Harpal, who is part of the 'Laughter Chefs' show, shared, "I think biryani is a complete food in itself. It is a one-pot meal with proteins, carbohydrates and the right kind of flavors. Biryani is a dish that "It represents India very well and is a highly sought-after dish throughout the country."

"Each state or place has its own flavor depending on how they have adapted to biryani. So I think it is, in a way, the perfect dish that represents Indian culture and the country itself," he added.

When asked about a specific biryani trick, the chef said; "Few cooking tricks that Ustad Habib Pasha taught me is that biryani is actually mutton biryani. There is no other biryani, I don't think. Chicken is more like a pulao. It never existed in the early days.
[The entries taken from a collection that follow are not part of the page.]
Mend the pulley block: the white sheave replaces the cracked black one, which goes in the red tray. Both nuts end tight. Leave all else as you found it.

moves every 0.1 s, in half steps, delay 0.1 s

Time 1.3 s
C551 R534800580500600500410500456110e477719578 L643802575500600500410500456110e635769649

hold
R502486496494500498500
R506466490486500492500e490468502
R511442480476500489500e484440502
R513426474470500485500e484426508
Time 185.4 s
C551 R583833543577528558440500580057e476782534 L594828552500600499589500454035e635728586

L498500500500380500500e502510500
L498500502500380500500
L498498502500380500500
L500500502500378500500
The first trick "What Habib Pasha taught me was: 'You have to select the right type of meat and marinate it with dry spices, and you have to actually hammer them, lifting the meat.'"

"After mixing the dry spices, you have to lift the meat and throw it back into the pot. This pounding, repeated for at least 20-25 minutes, breaks down the protein structure of the meat and increases the cooking time." And the second thing that Habib Pasha did was, when he cooked the rice, he added a little milk to it. "This would brighten up the basmati rice and add to the flavor and consistency of the biryani at the end," he said.

Harpal continued, "He also always said, chef, you should boil the water with shahi jeera and add salt to it. And the saltiness of the water should be more so that the rice absorbs the right kind of salt." And then the final product gets the right taste of salt. It is not salty, but it provides the right taste of salt. And that is the most important. The layers of Biryani should be such that the final product gets a fluffy rice Biryani. ".

The chef added, "I learned to make Biryani in the Nizam's kitchen. It is the epitome of perfection. True Biryani, in my opinion, comes from the Hyderabadi tradition. Begum Mumtaz Khan taught me the art of using spices. The Hyderabadi Biryani stands out because it has just the right amount of spices, providing great flavor without being overpowering, unlike Awadhi or Calcutta Biryanis.”